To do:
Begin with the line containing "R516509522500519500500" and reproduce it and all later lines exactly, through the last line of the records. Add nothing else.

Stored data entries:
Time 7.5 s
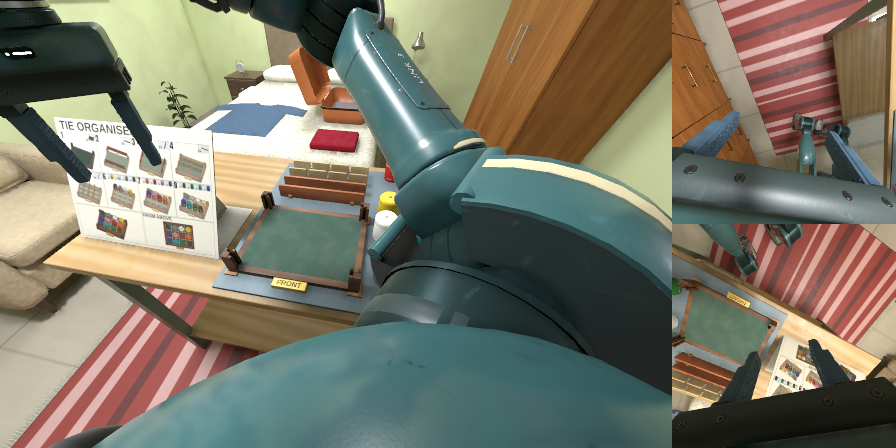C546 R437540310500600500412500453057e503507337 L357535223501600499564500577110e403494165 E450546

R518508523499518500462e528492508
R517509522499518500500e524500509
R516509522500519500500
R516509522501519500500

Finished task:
R516509522500519500500
R516509522501519500500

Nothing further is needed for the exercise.